Atsuhiro Takasu, Padipat Sitkrongwong and Pongsakorn Jirachanchaisiri

Abstract: In recent years, data-driven research has progressed in many fields, and the role of research data has become increasingly important. Currently, various research data infrastructures are being constructed, and there is a growing need for technology that can access these research data infrastructures across them and effectively search for necessary research datasets (RDS). While metadata is typically used to search for datasets, this metadata is problematic in that it is not necessarily uniform, with the proportion of missing data varying from one research data to another. Information about RDSs can also be obtained from academic papers using the RDS. Academic papers contain multifaceted information about RDSs, such as summaries and usage methods, and the granularity and quality of the descriptions do not differ depending on the research data infrastructure, so stable and uniform information about RDSs can be expected. This abstract proposes a research dataset recommendation system that utilizes both metadata of RDS and academic papers using them. Recent advances in large language models (LLMs) have been remarkable. LLMs are expected to improve recommendation performance, and LLMs can be used to explain search results. Therefore, this system is based on the Retrieval Augmented Generation (RAG) framework that consists of a research dataset retrieval system and an LLM. The dataset retrieval system consists of an encoder for metadata of research datasets and an encoder for academic papers summarizing research results using the datasets. A pre-trained Transformer is used for metadata-based representation learning. Meanwhile, academic paper-based representation learning uses a graph neural network that uses descriptions of academic papers and a graph structure based on the usage relationships between academic papers and datasets. These embedded representations are stored in a vector database, enabling high-speed retrieval. Search results are reranked by the LLM, which also generates the reasons for each dataset being recommended. A prompt template is used for this purpose.

Nr: 118
Title:

Contrastive Learning Network for Zero-Shot Automatic Scoring of Very Short Answers

Authors:

Nam Tuan Ly, Hung Tuan Nguyen and Masaki Nakagawa

Abstract: Most automatic scoring methods for handwritten answers are based on handwriting recognizers.

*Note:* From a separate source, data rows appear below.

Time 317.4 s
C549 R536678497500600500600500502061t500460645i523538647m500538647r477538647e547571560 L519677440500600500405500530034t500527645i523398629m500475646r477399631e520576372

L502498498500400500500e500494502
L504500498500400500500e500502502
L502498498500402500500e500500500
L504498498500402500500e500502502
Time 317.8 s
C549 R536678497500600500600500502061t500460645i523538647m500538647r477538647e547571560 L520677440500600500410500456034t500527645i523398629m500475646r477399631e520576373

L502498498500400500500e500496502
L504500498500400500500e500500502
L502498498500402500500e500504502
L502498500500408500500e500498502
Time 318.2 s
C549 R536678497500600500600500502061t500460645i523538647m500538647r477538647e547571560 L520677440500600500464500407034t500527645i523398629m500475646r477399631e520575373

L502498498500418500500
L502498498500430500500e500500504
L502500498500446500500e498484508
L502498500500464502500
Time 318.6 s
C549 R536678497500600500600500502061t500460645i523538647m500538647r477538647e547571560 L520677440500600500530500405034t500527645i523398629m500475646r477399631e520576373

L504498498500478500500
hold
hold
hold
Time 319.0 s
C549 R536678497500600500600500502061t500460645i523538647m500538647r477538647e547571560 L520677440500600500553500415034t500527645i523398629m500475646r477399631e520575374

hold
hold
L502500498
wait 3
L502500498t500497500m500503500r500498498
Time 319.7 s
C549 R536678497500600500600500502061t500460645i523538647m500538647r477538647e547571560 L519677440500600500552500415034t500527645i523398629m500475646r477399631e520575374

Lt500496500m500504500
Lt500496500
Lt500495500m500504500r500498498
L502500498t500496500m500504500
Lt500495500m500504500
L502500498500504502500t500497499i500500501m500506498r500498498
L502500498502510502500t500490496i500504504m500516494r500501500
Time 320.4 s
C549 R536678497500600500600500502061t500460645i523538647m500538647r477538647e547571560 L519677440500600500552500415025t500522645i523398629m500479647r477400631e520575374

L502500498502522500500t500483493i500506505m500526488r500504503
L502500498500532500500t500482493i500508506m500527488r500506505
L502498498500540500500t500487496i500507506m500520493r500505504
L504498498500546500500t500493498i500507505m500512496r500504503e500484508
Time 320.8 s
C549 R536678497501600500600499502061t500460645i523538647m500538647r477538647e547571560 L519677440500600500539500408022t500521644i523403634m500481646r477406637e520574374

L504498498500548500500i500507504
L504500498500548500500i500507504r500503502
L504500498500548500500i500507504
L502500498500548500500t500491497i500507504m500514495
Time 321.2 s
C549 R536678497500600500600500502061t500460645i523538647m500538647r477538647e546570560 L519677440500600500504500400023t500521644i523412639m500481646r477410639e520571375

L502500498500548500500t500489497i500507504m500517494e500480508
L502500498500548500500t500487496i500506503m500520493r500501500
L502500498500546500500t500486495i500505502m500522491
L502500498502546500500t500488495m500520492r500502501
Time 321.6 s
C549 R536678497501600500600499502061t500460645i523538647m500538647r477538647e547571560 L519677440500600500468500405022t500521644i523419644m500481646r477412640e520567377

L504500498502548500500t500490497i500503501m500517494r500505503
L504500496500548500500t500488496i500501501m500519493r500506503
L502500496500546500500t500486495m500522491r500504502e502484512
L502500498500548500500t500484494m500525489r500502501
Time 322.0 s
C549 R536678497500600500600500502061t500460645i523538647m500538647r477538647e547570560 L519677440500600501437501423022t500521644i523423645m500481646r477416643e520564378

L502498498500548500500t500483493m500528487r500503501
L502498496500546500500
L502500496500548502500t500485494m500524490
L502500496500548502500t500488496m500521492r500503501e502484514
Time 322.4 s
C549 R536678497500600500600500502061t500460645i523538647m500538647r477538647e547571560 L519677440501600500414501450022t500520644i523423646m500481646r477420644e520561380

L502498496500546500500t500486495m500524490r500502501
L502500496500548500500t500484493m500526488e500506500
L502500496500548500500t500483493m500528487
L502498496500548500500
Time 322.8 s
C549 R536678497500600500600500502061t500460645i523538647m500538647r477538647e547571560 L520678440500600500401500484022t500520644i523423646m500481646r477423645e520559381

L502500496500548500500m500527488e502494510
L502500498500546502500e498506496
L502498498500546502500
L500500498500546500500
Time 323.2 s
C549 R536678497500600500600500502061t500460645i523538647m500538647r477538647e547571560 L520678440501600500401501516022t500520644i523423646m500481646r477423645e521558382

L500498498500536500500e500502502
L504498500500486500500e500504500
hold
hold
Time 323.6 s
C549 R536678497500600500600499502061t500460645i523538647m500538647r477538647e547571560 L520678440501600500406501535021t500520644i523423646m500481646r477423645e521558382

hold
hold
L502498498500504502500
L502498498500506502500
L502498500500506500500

However, handwriting recognizers typically rely on predefined dictionaries, which can result in false positives when handling out-of-vocabulary characters or wrong characters that resemble dictionary entries. This is serious for beginners to learn languages. To address this limitation, this paper proposes a Contrastive Learning Network-based automatic scoring method to improve the scoring of single- or few-character answers. The proposed method consists of two main components: Contrastive Learning Network-based Pattern Similarity and Pattern Similarity-based Automatic Scoring Algorithm. The proposed Contrastive Learning Network is based on the Siamese network architecture, which comprises two identical backbones to calculate the similarity between the two input images. It is trained using a contrastive loss function on pairs of two input answers and their similarity. The pattern-similarity-based automatic scoring algorithm scores an answer as correct, incorrect, or rejected according to its similarity to the expected answer. To train the Contrastive Learning Network, we propose a novel data-sampling method using a dataset of handwritten answers. The extensive experiments on a collection of handwritten answers from elementary school students, comprising 98,547 Japanese and 15,896 English answers, demonstrate the superiority of the proposed method over the previous handwriting-recognition-based methods and its effectiveness for zero-shot automatic scoring, making it useful in low-resource settings. We also conduct ablation studies to evaluate the effects of different backbones and loss functions on the performance of the proposed scorer.